Consequently, many robotics firms are shifting their consideration to platforms able to constantly producing and updating knowledge, fairly than merely scaling fashions or {hardware}.
What’s Subsequent for Axis
Following the seed spherical, Axis will give attention to increasing each its product capabilities and operational scale. Within the coming months, the corporate expects to deploy an selfish knowledge pipeline in September, increase simulation to extra robotic embodiments and atomic capabilities in October, and launch a large-scale post-training dataset based mostly on human-gated DAgger by the tip of the 12 months. In line with Axis, the corporate has collected “tens of hundreds of hours” of selfish knowledge and is co-developing product necessities with a number of frontier labs.
Alongside product growth, Axis additionally goals to scale its contributor community.
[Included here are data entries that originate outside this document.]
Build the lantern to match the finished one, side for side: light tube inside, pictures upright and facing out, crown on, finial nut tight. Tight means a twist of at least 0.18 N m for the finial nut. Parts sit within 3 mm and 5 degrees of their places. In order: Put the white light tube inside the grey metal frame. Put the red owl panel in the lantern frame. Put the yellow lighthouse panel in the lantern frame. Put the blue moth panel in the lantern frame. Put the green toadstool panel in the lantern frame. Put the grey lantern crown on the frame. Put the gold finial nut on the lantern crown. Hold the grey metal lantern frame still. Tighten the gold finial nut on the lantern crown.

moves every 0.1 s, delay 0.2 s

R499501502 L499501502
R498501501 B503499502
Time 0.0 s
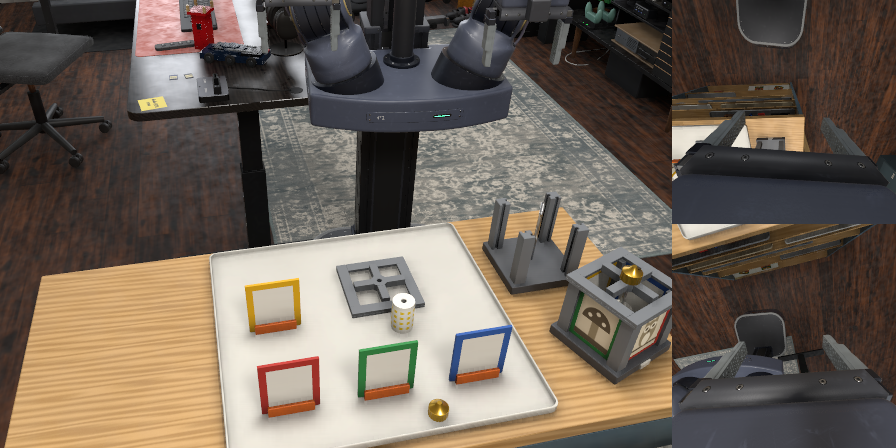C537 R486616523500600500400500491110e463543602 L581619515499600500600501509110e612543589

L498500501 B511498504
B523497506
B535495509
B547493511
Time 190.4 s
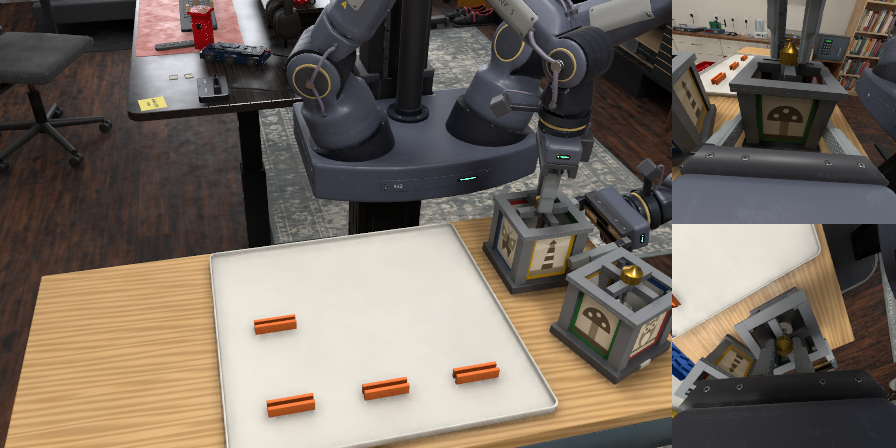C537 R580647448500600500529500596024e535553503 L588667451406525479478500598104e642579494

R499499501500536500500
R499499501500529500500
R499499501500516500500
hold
The corporate said it at present has over 100,000 contributors and goals to increase into Latin America and Jap Europe, whereas growing day by day energetic customers to 10,000. Operationally, Axis goals to generate over 500 hours of selfish knowledge and 50 hours of simulation knowledge day by day, whereas additionally growing the capability to generate corrective post-training knowledge.
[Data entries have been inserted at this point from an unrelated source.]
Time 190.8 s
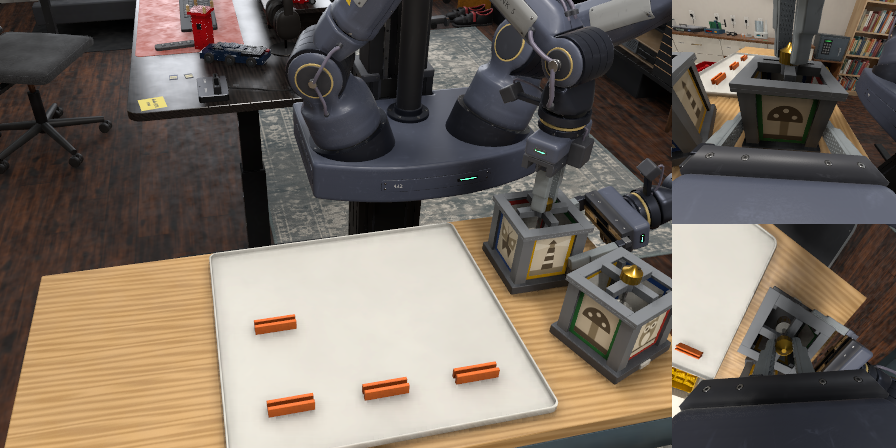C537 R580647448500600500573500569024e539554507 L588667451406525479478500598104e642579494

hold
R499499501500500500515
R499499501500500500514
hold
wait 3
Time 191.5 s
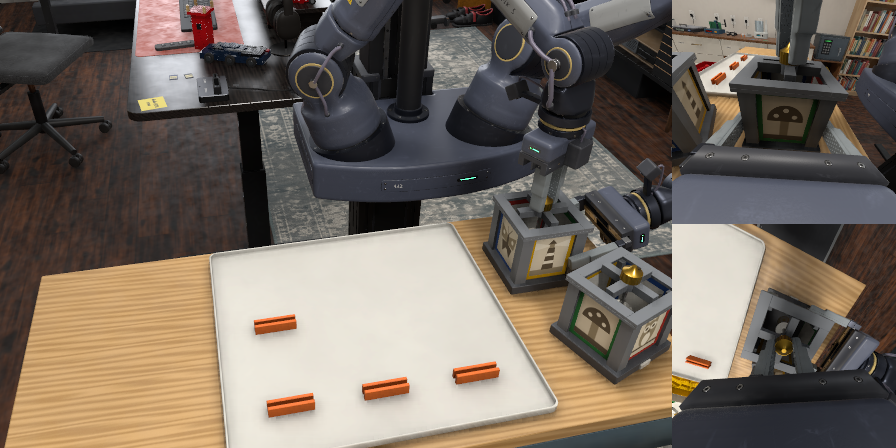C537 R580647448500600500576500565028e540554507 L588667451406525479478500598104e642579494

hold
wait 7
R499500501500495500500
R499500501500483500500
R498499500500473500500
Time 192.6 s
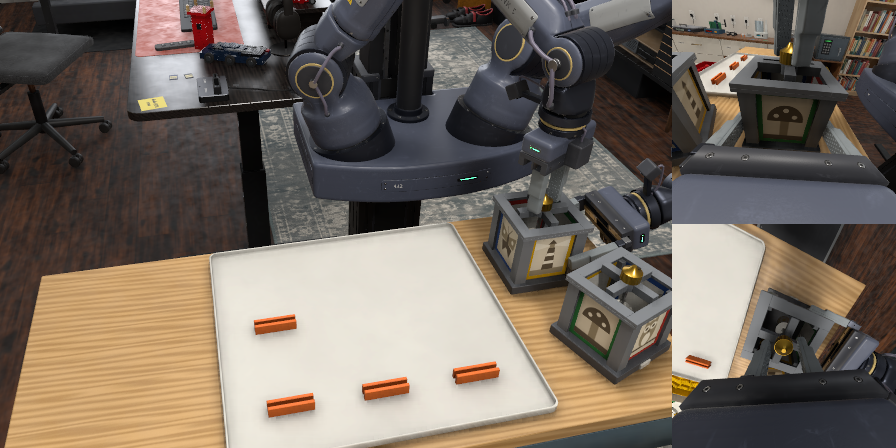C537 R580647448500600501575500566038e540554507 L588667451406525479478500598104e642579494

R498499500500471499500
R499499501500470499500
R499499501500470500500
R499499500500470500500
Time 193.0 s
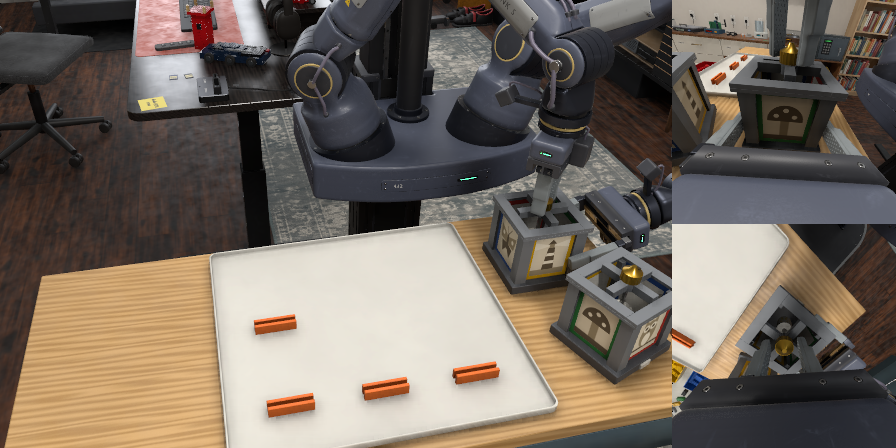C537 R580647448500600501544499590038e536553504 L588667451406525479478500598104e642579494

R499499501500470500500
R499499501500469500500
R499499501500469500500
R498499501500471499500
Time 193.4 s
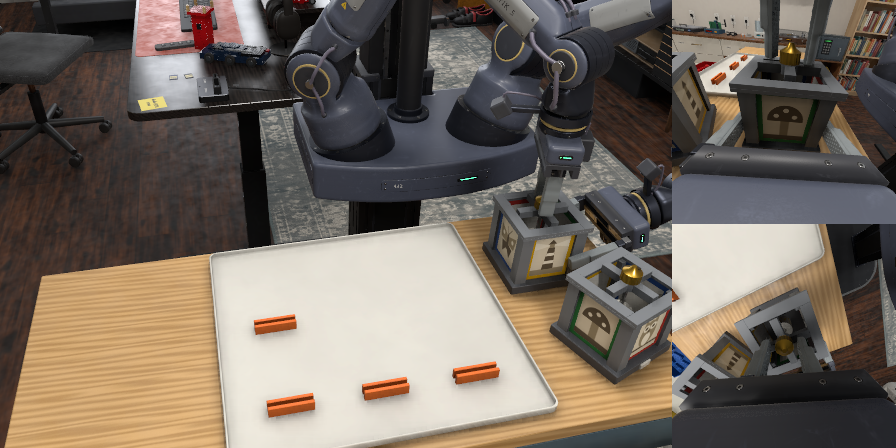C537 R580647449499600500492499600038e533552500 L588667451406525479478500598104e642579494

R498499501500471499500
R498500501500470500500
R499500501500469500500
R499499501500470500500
On the industrial entrance, Axis goals to finish two to 3 paid pilots earlier than the tip of the 12 months and turn out to be a most well-liked vendor for basis mannequin improvement firms in Q1 of subsequent 12 months. In the long run, the corporate desires to combine its knowledge engine straight into the coaching and deployment workflows of robotic builders, AI mannequin builders, and industrial operators.
Though the roadmap is pretty well-defined, Axis nonetheless must show that knowledge generated from crowdsourcing mixed with simulation can enhance efficiency throughout real-world robotic deployment, fairly than simply scaling the dataset. This consequence will decide whether or not the corporate’s knowledge infrastructure mannequin can turn out to be a crucial infrastructure layer for Bodily AI because the business transitions from preliminary experiments to commercial-scale deployment.